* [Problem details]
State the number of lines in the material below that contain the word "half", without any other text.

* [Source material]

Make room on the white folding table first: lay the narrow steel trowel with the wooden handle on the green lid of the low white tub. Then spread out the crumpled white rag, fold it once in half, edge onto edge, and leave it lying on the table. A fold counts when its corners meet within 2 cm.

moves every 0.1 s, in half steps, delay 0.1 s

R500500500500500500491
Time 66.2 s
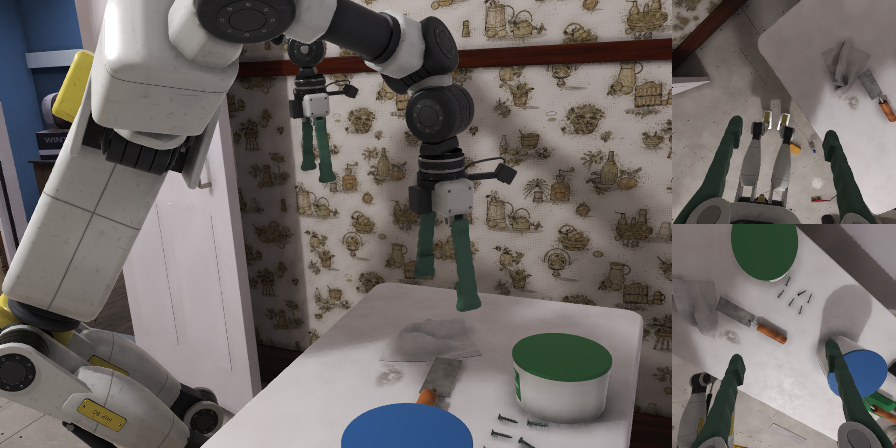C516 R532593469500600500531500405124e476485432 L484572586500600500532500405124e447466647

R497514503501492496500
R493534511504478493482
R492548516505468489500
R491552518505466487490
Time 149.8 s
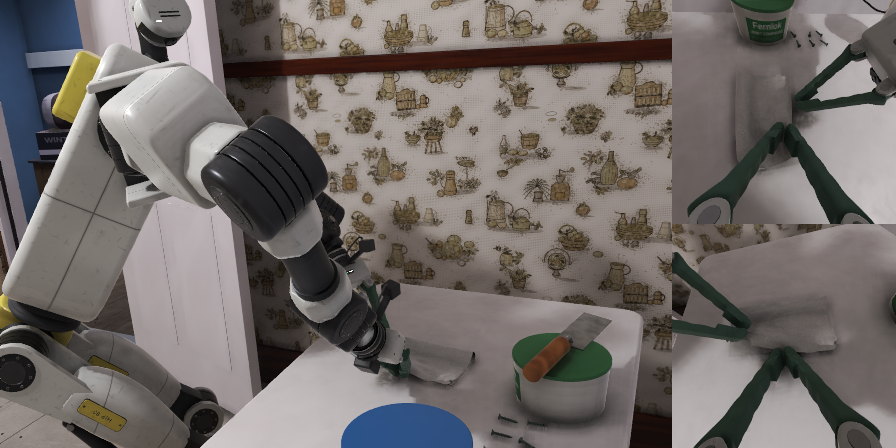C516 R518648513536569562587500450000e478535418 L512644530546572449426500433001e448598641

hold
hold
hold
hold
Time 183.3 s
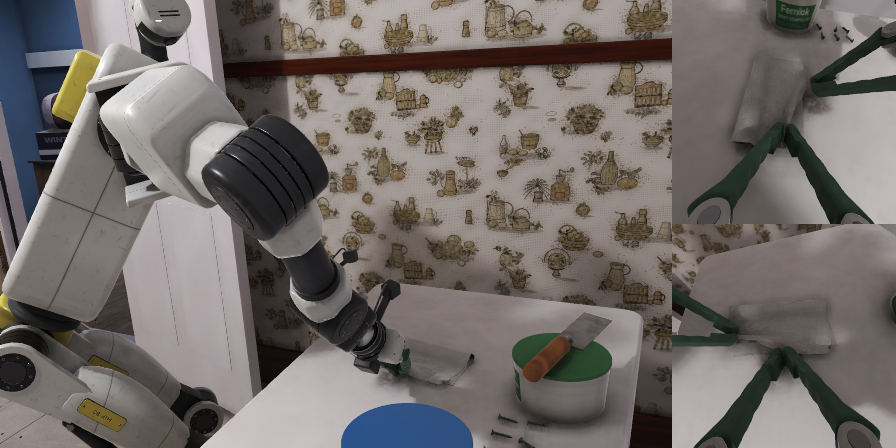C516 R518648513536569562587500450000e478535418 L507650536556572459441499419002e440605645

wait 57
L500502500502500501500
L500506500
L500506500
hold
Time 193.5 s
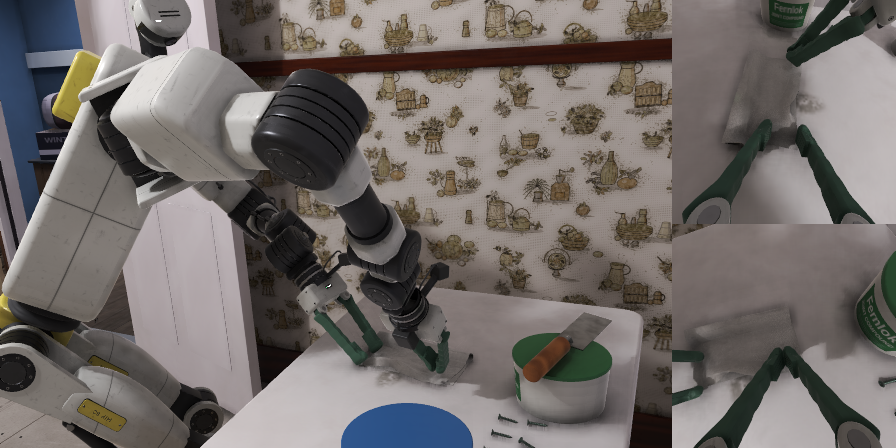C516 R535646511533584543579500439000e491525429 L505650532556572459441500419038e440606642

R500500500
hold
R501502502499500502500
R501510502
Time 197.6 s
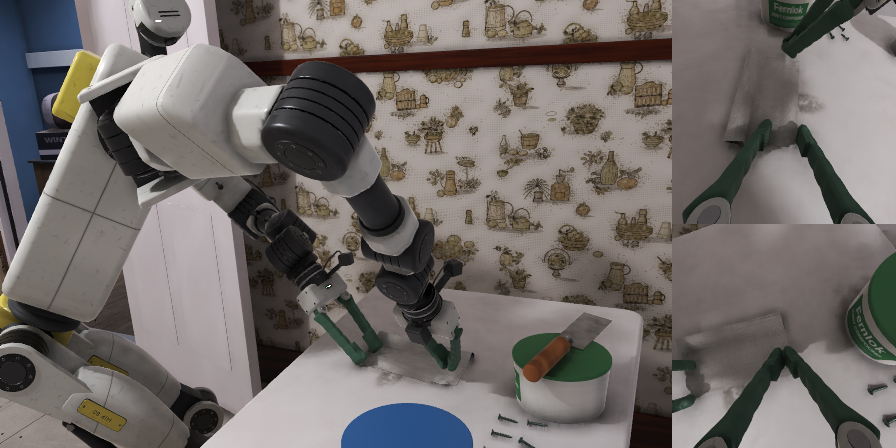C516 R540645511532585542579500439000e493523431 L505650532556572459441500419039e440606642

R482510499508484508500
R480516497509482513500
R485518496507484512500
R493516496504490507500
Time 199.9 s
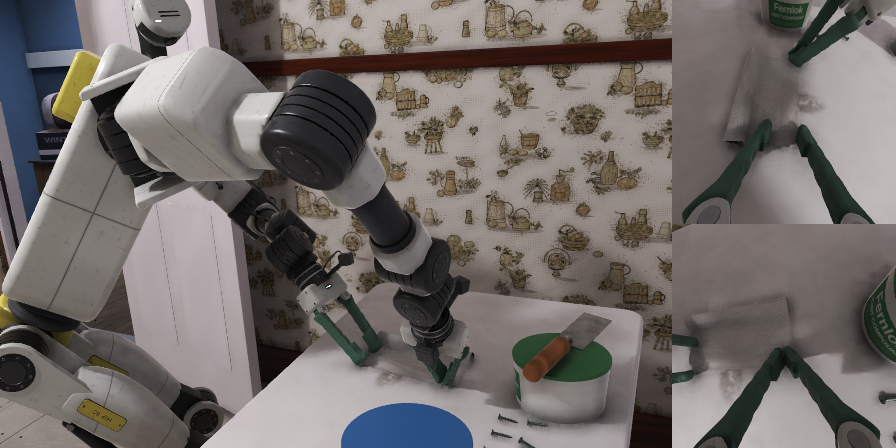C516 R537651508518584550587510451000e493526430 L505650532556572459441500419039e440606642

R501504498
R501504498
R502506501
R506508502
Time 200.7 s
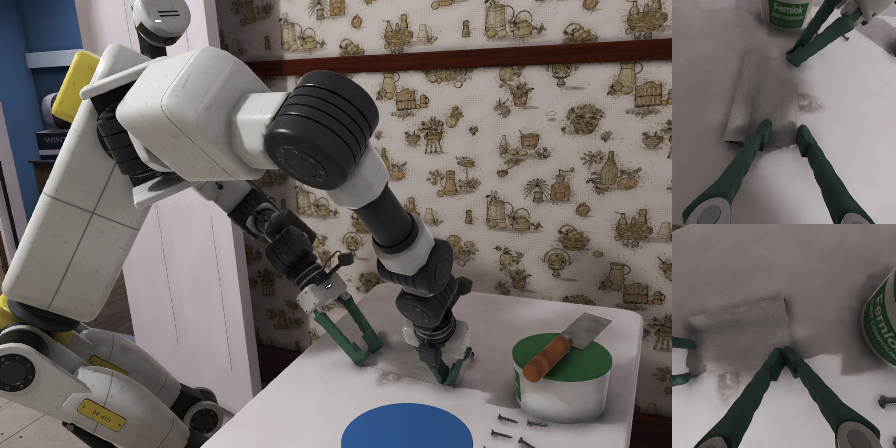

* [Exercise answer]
2